The config servers store the sharded cluster’s metadata. The following steps deploy a three member replica set for the config servers.
Start all the config servers with both the --configsvr and --replSet <name> options:
mongod --configsvr --replSet configReplSet --port <port> --dbpath <path>
Or if using a configuration file, include the sharding.clusterRole and replication.replSetName setting:
sharding: clusterRole: configsvr replication: replSetName: configReplSet net: port: <port> storage: dbpath: <path>
For additional options, see mongod or Configuration File Options.
Connect a mongo shell to one of the config servers and run rs.initiate() to initiate the replica set.

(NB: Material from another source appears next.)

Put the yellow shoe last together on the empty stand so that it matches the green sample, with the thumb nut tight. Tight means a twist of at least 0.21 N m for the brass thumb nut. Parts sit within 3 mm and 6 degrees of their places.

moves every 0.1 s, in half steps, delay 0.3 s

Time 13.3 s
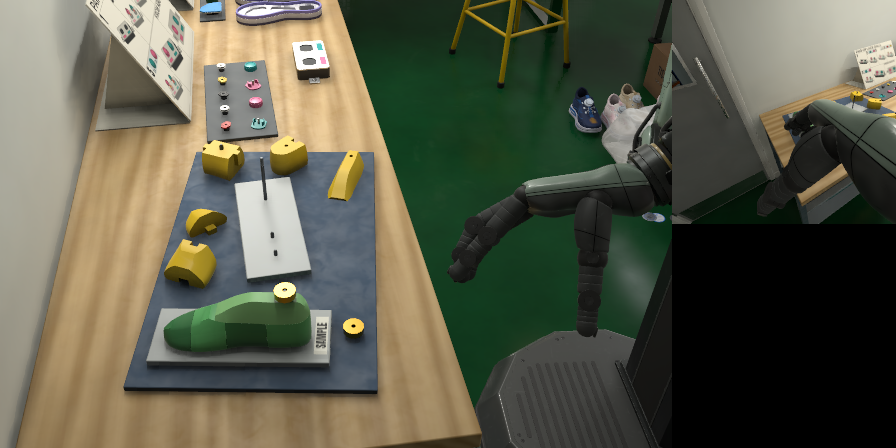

rs.initiate( { _id: "configReplSet", configsvr: true, members: [ { _id: 0, host: "<host1>:<port1>" }, { _id: 1, host: "<host2>:<port2>" }, { _id: 2, host: "<host3>:<port3>" } ] } )
To use the deprecated mirrored config server deployment topology, see Start 3 Mirrored Config Servers (Deprecated).
Start the mongos Instances¶
The mongos instances are lightweight and do not require data directories. You can run a mongos instance on a system that runs other cluster components, such as on an application server or a server running a mongod process. By default, a mongos instance runs on port 27017.
When you start the mongos instance, specify the config servers, using either the sharding.configDB setting in the configuration file or the --configdb command line option.
Note
All config servers must be running and available when you first initiate a sharded cluster.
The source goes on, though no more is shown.